O procedimento deveria permitir que ele cruzasse as velocidades mostradas no lado do capitão e do lado dele e determinasse qual estava correto. A lista de verificação diz que, uma vez feito isso, o piloto automático pode ser ativado. O MCAS é desativado quando o piloto automático está ativado.

Harvino não conseguiu fazer isso.

Enquanto isso, o capitão, ocupado em combater os movimentos do nariz para baixo, não entendia o que estava acontecendo. O relatório especula que ele pode ter pensado que havia algo errado com outro sistema, o Speed Trim System, que não teria sido tão agressivo em suas ações. Ele não aplicou os interruptores de corte.
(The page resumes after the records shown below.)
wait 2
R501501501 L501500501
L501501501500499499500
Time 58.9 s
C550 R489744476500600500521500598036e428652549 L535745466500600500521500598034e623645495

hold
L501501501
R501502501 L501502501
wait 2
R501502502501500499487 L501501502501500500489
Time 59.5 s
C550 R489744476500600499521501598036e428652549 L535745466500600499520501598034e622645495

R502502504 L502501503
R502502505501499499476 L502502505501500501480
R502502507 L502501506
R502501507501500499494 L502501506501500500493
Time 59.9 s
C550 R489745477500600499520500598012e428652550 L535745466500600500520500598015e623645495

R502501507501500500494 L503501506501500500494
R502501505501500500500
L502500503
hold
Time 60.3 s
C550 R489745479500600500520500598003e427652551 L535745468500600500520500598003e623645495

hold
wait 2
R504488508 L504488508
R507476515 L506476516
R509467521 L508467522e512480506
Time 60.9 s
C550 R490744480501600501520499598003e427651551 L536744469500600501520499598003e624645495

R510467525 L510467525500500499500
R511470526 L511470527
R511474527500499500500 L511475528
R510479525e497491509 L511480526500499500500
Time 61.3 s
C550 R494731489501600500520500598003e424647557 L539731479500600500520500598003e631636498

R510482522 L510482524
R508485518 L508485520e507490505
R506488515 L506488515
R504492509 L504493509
O capitão não estava coordenando com Harvino enquanto lutava com o MCAS. Então, talvez porque ele quisesse uma pausa para pensar no que estava errado ou porque estava ficando estressado, ele “pediu ao primeiro oficial que assumisse o controle da aeronave por um tempo”. O relatório observa que Suneja não comunicou exatamente a Harvino o que ele precisava fazer.

Harvino rapidamente perdeu o controle e o avião mergulhou no mar.
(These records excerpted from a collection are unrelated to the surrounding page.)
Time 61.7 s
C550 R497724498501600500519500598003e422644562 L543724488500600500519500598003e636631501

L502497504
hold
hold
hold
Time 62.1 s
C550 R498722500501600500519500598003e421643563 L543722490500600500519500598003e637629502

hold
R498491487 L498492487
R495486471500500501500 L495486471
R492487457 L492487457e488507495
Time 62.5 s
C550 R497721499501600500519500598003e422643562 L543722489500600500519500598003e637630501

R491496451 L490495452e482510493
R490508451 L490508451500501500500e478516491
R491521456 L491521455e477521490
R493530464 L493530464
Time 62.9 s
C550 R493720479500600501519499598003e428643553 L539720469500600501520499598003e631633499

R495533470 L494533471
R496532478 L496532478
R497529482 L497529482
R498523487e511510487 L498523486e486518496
O relatório conclui com uma longa série de recomendações para todas as partes envolvidas, incluindo procedimentos aprimorados de treinamento e manutenção de pilotos na Lion Air.

Entre as recomendações para a Boeing:

Um redesenho à prova de falhas do MCAS.

Informações adequadas sobre o MCAS a serem incluídas nos manuais e treinamento do piloto

Um exame mais minucioso no futuro de qualquer sistema capaz de assumir as principais ações de controle de vôo do piloto.

Projete a consideração do efeito de todos os alertas e indicações possíveis na cabine de comando no reconhecimento e resposta do piloto.

Maior tolerância nos projetos da Boeing para permitir a operação por uma população diversificada de pilotos.

Após o lançamento oficial do relatório na sexta-feira, a Boeing emitiu um comunicado, expressando suas condolências às famílias das pessoas que morreram e elogiando o comitê de segurança da Indonésia por “seus extensos esforços para determinar os fatos”.

A declaração dizia que a Boeing está “atendendo às recomendações de segurança do KNKT e tomando medidas para melhorar a segurança do 737 MAX para impedir que as condições de controle de vôo que ocorreram neste acidente voltem a acontecer”.

Em seguida, descreveu as alterações feitas no design do MCAS.

“No futuro, o MCAS comparará as informações dos dois sensores AoA antes de ativar, adicionando uma nova camada de proteção”, disse a Boeing. “Além disso, o MCAS agora só será ativado se os dois sensores AoA concordarem, será ativado apenas uma vez em resposta a AOA errônea e estará sempre sujeito a um limite máximo que pode ser substituído pela coluna de controle”.

Por fim, a Boeing disse que “está atualizando os manuais da tripulação e o treinamento dos pilotos, projetados para garantir que todos os pilotos tenham todas as informações necessárias para pilotar o 737 MAX com segurança”.